Finding What Really Matters When It All Shifts for the Worse

By Don Hall

The Vegas mid-day sky is strangely dark and slightly orange. The sun, ordinarily a blazing hot laser that has this amazing hostility in the desert, is muted. I can stare right at it and see it’s perfect circle. It is the stuff of a Ridley Scott dystopia.

At this moment, my mind goes to the end of the world place. I know the haze comes from California currently on fire in so many places that the smoke has drifted as far as Kansas but is still thick here. It smells like a Webber charcoal grill just before the steaks go on. I wonder if the clothes I’m wearing are my apocalyptic outfit, the costume of my End of Days character. I’m not sure if the shoes will hold up to Cormac’s Road but the jeans have some staying power, I think. The vest, at least, will look cool as the planet descends into galactic irrelevance.

If this is it, that minute when it all goes to shit, did I remember to tell my mom I love her? Was my last kiss on my wife’s lips worthy of being our, you know, last kiss? Will I remember, months from now as I scavenge cold canned food out of abandoned grocery stores to survive, the feast of a club sandwich, fries, and a Dr. Pepper as bounty?

Did I write about things and ideas worth reading and soon, long after the digital footprint is erased by the absence of electricity, will anyone remember them?

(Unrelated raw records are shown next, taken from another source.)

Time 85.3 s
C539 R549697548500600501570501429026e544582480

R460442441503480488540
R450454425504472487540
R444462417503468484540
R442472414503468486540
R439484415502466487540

I grew up reading about the demise of civilization. King’s The Stand was among my favorite books. Movies about the nuclear holocaust destined to come, pandemics devastating humanity, zombies hoarding through empty cities. The inhumanity of humans balanced with the kindness of survivors. Hard choices following devastating loss.

Yeah. I think what makes my specific brand of optimism potent is the always present knowledge of impermanence. Mortality is never far from my thoughts although it is not the fear of death or pain that permeates the brainstew. It’s the billions of distractions spent eating up the life being lived just before the end that fascinate and horrify me.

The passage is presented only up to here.